Job 23:8-10, ‘Behold, I go forward, but He is not there, and backward, but I do not perceive Him; on the left hand when He is working, I do not behold Him; He turns to the right hand, but I do not see Him. But He knows the way that I take…’
In verses 8-9, Job metaphorically turns in every direction looking for the presence of the Lord in the midst of his suffering. At every turn, Job’s desire to behold the Lord, to see the Lord with the clear eyes of faith, to be experientially assured of His presence—is thwarted…so far as Job’s ability to recognize YHWH goes, He is not there.

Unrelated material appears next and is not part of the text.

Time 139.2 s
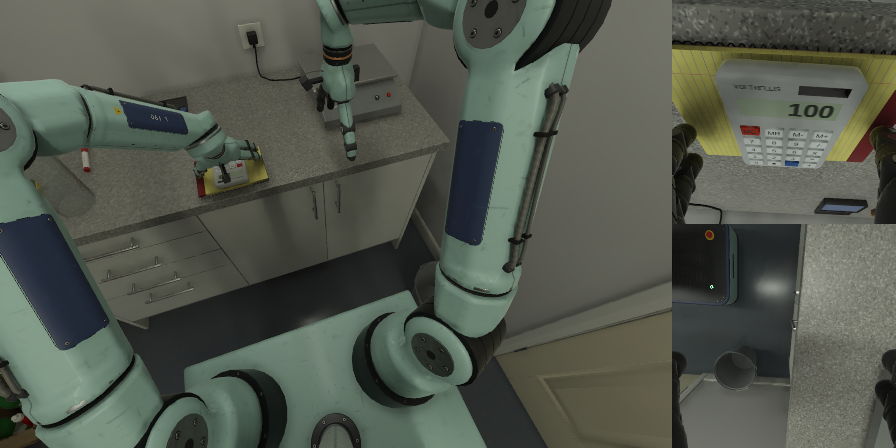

And yet, in this darkness, in this blindness, in this numbness, faith stands and declares: ‘But *He knows* the way that I take…’ In this way, Job transfers the decisive center of knowledge from the self to the Lord. I do not know, I do not see, I am not aware of His presence…but *He knows*…He knows the way that I take, He knows the anguish that I am in, He knows the pain of my flesh and soul, He knows—He knows….Job relinquishes the burden of determinative knowledge from his own hands and acknowledged YHWH’s knowledge of himself as the deepest, hope-sustaining truth.
It is not finally that I know Him, but that He knows me….not finally that I can perceive and lay hold of a sure sense of His presence, but that He has lain hold of me, that He is aware of me, and that He is present and at work even—and especially—in the darkness of my ‘unknowing.’
Is this not the epitome of faith as we see it modeled in our Lord on the cross? Does He not, in the mystery of the Passion, enter into our own Godforsakenness, such that His cry ‘why have you forsaken me’ (regardless of broader contextual notes of hope to which it may allude) is truly an experience of precisely the inability to perceive the divine presence as Job expresses it here? And yet, it is to ‘my God’ that our Lord makes this agonized cry—simultaneously declaring the (perceived) absence and (believed) presence of the one true God…
And because our Lord and God has entered even into this place of Godforsakenness, He is—we can be sure—present with as the One who knows us even when we are unable to perceive Him.